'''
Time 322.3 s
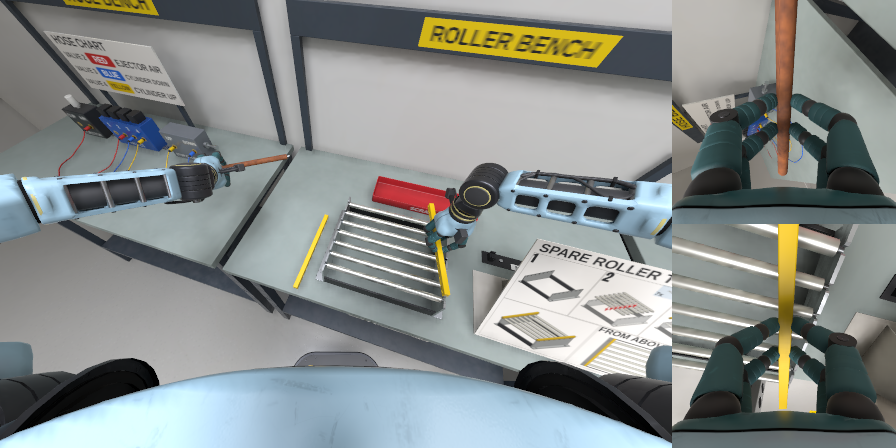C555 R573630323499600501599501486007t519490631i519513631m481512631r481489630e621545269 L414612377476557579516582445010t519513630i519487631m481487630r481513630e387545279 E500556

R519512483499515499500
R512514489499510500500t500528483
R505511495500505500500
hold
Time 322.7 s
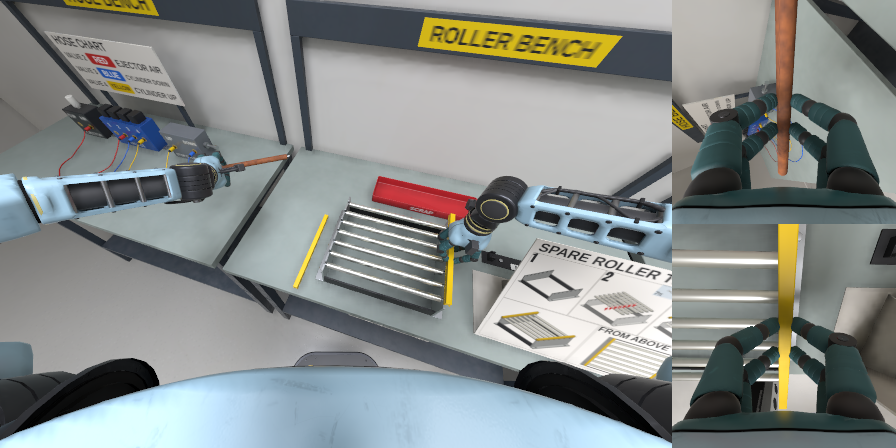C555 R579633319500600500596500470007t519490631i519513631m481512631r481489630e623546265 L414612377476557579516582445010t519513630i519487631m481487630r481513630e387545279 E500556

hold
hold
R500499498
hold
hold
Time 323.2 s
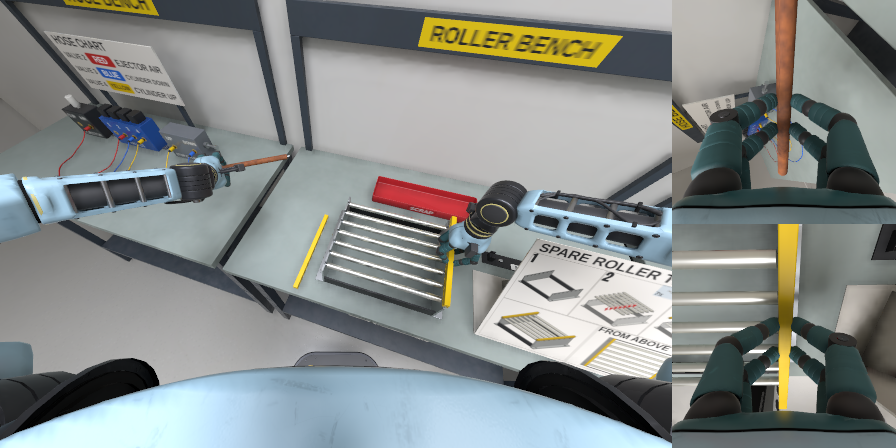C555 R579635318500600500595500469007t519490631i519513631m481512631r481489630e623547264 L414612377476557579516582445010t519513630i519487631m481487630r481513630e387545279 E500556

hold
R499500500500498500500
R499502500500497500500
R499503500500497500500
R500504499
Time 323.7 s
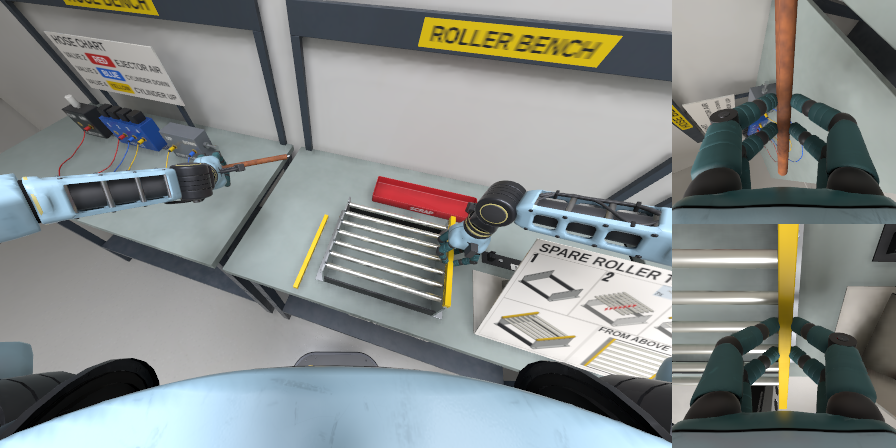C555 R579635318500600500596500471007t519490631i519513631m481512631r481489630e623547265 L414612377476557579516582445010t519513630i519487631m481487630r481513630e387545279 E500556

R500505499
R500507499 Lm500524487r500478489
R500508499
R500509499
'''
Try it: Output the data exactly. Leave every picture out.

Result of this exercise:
Time 322.3 s
C555 R573630323499600501599501486007t519490631i519513631m481512631r481489630e621545269 L414612377476557579516582445010t519513630i519487631m481487630r481513630e387545279 E500556

R519512483499515499500
R512514489499510500500t500528483
R505511495500505500500
hold
Time 322.7 s
C555 R579633319500600500596500470007t519490631i519513631m481512631r481489630e623546265 L414612377476557579516582445010t519513630i519487631m481487630r481513630e387545279 E500556

hold
hold
R500499498
hold
hold
Time 323.2 s
C555 R579635318500600500595500469007t519490631i519513631m481512631r481489630e623547264 L414612377476557579516582445010t519513630i519487631m481487630r481513630e387545279 E500556

hold
R499500500500498500500
R499502500500497500500
R499503500500497500500
R500504499
Time 323.7 s
C555 R579635318500600500596500471007t519490631i519513631m481512631r481489630e623547265 L414612377476557579516582445010t519513630i519487631m481487630r481513630e387545279 E500556

R500505499
R500507499 Lm500524487r500478489
R500508499
R500509499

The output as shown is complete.